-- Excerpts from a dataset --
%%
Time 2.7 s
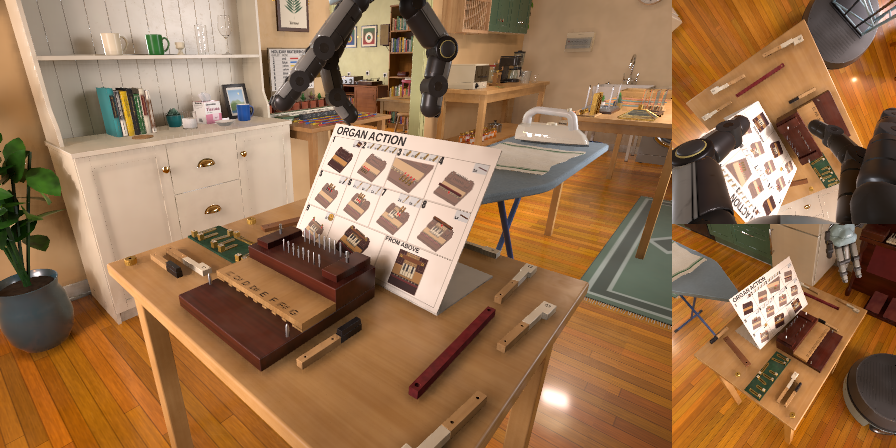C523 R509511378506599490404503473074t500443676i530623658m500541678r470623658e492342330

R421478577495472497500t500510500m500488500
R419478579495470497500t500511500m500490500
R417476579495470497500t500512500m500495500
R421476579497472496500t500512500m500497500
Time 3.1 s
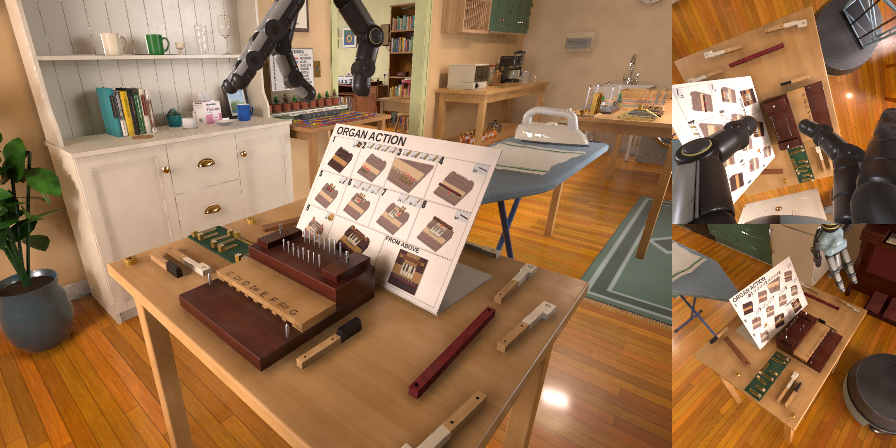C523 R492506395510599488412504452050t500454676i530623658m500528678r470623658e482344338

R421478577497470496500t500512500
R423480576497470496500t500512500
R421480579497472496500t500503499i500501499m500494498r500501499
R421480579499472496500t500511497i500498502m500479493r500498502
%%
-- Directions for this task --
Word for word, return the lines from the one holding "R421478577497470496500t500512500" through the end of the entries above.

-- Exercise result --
R421478577497470496500t500512500
R423480576497470496500t500512500
R421480579497472496500t500503499i500501499m500494498r500501499
R421480579499472496500t500511497i500498502m500479493r500498502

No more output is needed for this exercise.